Randy Kennedy is a writer, editor and curator. His first novel, Presidio, was published by Simon & Schuster in 2018. For 25 years he was a staff writer at The New York Times, more than half of that time covering the art world. He is currently director of special projects at Hauser & Wirth and the editor of Ursula, the gallery’s magazine. 

TRIBECA GALLERY WALK

Saturday, May 8, 2021

This Saturday, May 8, we are pleased to be participating in Tribeca Gallery Walk to celebrate our current exhibitions alongside all those of the neighborhood.

This will also coincide with the final day of the secret show, CONCRETE DRAWING.

THE SECRET SHOW

Saturday, May 1, 2021

Please join us on Saturday May 1 for the opening of a secret show at the gallery 🍷🐆🏹💻 {{{{{•

J Grabowski
CONCRETE DRAWING
May 1-8, 2021
Opening 4-8pm

The secret show runs May 1-8 and will end with Tribeca Gallery Walk, Saturday May 8, 12-7pm.

J Grabowski is a New York-based artist whose work includes writing, drawing, painting, movement and music. J cofounded PUSH Press, the Heliopolis Project and POMPEI.

TRIBECA GALLERY WALK

Saturday, December 5, 2020

Off Paradise is pleased to participate in the forthcoming edition of Tribeca Gallery Walk this Saturday, December 5, from 11am to 7pm.

Participating galleries were invited to create a video that would offer insight on a chosen artwork in their current exhibitions.

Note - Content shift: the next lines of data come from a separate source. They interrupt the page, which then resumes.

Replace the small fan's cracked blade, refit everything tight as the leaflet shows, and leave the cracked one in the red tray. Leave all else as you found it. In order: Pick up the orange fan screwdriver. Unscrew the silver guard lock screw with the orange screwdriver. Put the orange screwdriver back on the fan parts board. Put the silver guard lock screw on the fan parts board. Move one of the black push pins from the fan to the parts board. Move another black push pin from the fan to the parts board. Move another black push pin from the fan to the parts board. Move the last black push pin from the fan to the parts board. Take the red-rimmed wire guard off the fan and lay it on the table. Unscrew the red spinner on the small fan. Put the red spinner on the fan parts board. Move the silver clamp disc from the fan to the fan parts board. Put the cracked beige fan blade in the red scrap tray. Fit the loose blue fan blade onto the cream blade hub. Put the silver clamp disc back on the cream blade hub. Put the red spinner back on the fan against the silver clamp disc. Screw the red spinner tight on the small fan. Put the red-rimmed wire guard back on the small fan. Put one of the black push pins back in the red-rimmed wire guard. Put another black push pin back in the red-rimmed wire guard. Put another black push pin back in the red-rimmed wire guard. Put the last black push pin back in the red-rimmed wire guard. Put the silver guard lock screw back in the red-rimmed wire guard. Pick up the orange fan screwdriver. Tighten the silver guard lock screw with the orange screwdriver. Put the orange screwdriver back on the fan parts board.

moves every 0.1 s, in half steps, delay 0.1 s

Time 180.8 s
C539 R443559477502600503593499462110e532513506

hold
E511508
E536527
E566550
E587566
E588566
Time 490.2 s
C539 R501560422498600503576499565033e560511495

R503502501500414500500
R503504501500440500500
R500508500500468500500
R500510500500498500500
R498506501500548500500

We invited James Nares to lift a corner of the veil on the making of his seminal work Pendulum, a cornerstone of our current exhibition, Ascensions. We filmed the artist on Staple Street in Tribeca, in the exact same location where Pendulum was originally created, back in 1976.

Please visit Tribeca Gallery Walk and Tribeca Gallery Walk Map for more information on all the participating galleries.

MESSE IN ST. AGNES

September 12 – 20, 2020

Off Paradise is delighted to participate in the second edition of MESSE IN ST. AGNES with two works by Maximilian Schubert.

MESSE IN ST. AGNES will take place at KÖNIG GALERIE in the former St. Agnes church in Kreuzberg during Berlin Gallery Weekend, from September 12 – 20, 2020.

“Once again, the fair will present a high-profile selection of works from the primary and secondary market. The fair will be accompanied by a series of exclusive events such as dinners, concerts, readings, and panel discussions.”

TRIBECA GALLERY WALK

September 10 – October 12, 2020

Off Paradise is delighted to participate in the newest edition of Tribeca Gallery Walk organized by  Independent New York.

The kick-off event features talks from six Tribeca gallerists, who discuss their current exhibitions, in conversation with Joan Young and X Zhu-Nowell, respectively Senior Director of Curatorial Affairs and Curatorial Assistant at the Guggenheim Museum.

Following an introduction by Elizabeth Dee, this series of discussions features gallerists Stefania Bortolami, Phil Grauer of CANADAJames Cohan, Kerry Schuss of Kerry Schuss, Natacha Polaert of Off Paradise and Kari Rittenbach of Ortuzar Projects.

DOWNTOWN GALLERY WEEKEND

Saturday, July 25, 2020

Off Paradise is delighted to participate in Downtown Gallery Weekend this Saturday, July 25, 2020, when galleries across the neighborhood are open from 10am to 6pm.

Bodega, Bridget Donahue, Chapter, Company, David Fierman, Foxy Production, Essex Street, James Fuentes, Klaus von Nichtssagend Gallery, Martos, Miguel Abreu, Mitchell Algus, Perrotin, Rachel Uffner, Simone Subal and Spencer Brownstone.